今ディズニーランドに来ている人たちのつぶやきがスマホ画面に表示される。
ガストン像の噴水のある広場で「ヒューテック」が現れたため、みんなレストラン内や入口の方へ避難しているらしい。
ヒューテックが現れた場所は、レッくんがトイレに行った真紀を待っている場所だった。
慌ててレッくんに電話をかけようとした瞬間、LINEの通知でスマートフォンが振動する。
ちょうどレッくんからのメッセージ。
真紀は即座にトーク画面を開いて既読する。
『近くでヒューテックが出たらしい!
俺も向かってるから、急いで入場口まで避難して!』
とりあえずレッくんが無事でよかった。
真紀は胸をなで下ろして、待ち合わせ場所の入場口を目指す。
だが、数歩歩いたところで、真紀は立ち止まった。
急に妊娠した腹が冷たくなって、きゅっと締め付けられるような痛みがあった。
普段なら何でもないようなことなのに、今日は何かのシグナルに思えてならない。
レッくんの両親はヒューテックに変異した警察官に殺されたことを思い出す。
レッくんにとって、ヒューテックは両親の仇。
恋人や家族を失った人たちが、すべてのヒューテックに只ならぬ憎しみを抱いているのはよくある話だ。
真紀を安全な場所へ遠ざけるように嘘をついて、実は自ら危険を冒そうとしていてもおかしくない。
真紀は振り返って、ガストン像の噴水のある広場へ引き返した。
いま自分がどれだけ危ないことをやろうとしているのかはわかっている。
ヒューテックのいる現場へ近づくことは、台風の日に大荒れしている川へ飛び込むようなものだ。

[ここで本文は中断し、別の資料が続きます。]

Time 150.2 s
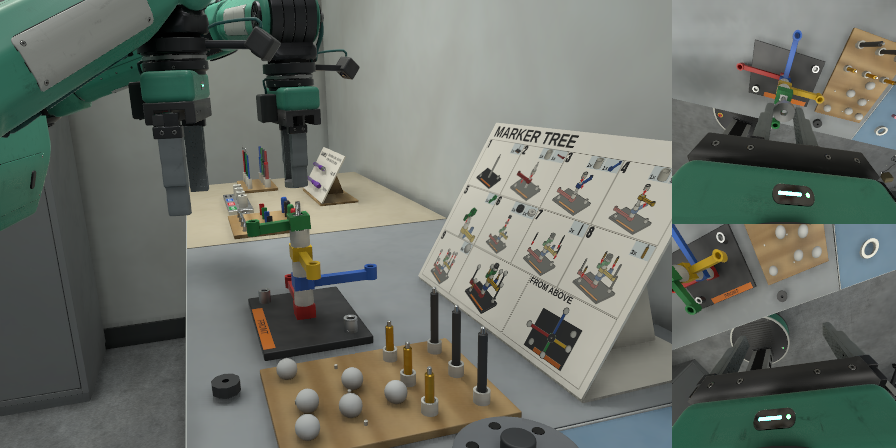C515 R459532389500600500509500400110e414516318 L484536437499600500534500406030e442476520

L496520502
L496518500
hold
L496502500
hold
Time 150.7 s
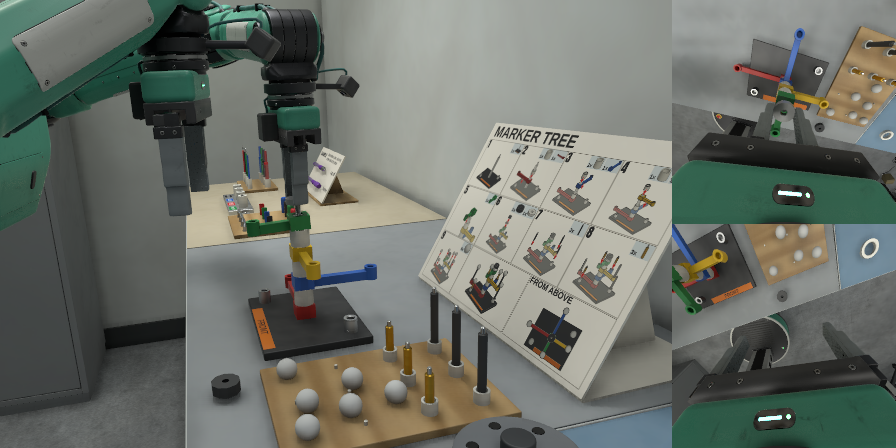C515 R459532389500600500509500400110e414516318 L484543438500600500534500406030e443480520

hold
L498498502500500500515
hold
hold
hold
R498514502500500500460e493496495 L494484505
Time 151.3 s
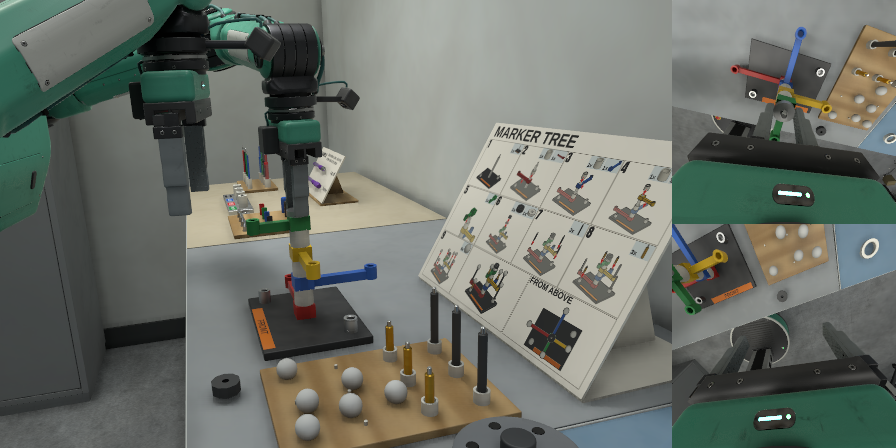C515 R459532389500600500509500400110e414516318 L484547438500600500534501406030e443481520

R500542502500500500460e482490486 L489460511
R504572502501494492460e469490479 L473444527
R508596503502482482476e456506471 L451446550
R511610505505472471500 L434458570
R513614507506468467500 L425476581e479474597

それでもレッくんが勝ち目のない仇討ちをやろうとしているなら、なんとしてでも止めなければいけない。
妊娠した体で転ばないように、真紀は早歩きで急いだ。
思い違いであることを祈りながら、レッくんと一緒にいた場所へ戻る。
ガストン像の噴水のある広場には、生きているのかどうかがわからない人たちが一箇所にまとめられていた。
死体置き場のような光景。
一箇所にまとめられた人たちから5メートル離れたところに、ヒューテックらしき男性が立っていた。
そして、ヒューテックらしき男性の足元に、うつ伏せに倒れたレッくんの姿が目に飛び込んでくる。
いくつもの鋭い剣に全身を刺されていて、レッくんはおびただしい量の血を流していた。
「……レッくん!」
真紀は20メートル先にいるレッくんに向かって走った。
「逃げろ」とレッくんは目で訴えていたけれど、重傷を負った恋人を放っておくことはできなかった。
ヒューテックらしき男性をなんとかしなければ、レッくんは間違いなく殺されてしまう。
奇跡に縋る思いで、真紀はヒューテックらしき男性の顔へスマートフォンを投げた。
しかし、投げたスマートフォンは、ヒューテックらしき男性に片手ではたき落とされた。
目の前に飛んできた羽虫を無心で追い払うようなはたき方。
宙をくるくると回転しながら、真紀のスマートフォンは地面に落ちていく。
落下の衝撃でスマホ画面がミシッと割れる音が聞こえた。
ヒューテックらしき男性は真紀にスマホカメラを向けた。
QRコードを読み取るときのような目で、真紀をカメラ越しに見つめている。
「──《執剣秩序》」
ヒューテックらしき男性はスマホ画面を叩いて、何か呪文らしき言葉を唱えた。
スマホカメラのレンズが光った瞬間、何もないところに「真っ黒なフレームみたいなもの」が浮かび上がった。
真っ黒なフレームはカメラで写した人物を逃がさないように配置されていた。
瞬く間にグチャッと音を立てて、すべてのフレームが黒く塗り潰される。
真っ黒に塗り潰されたフレームは剣の形状に変わって、全方向から素早く襲いかかった。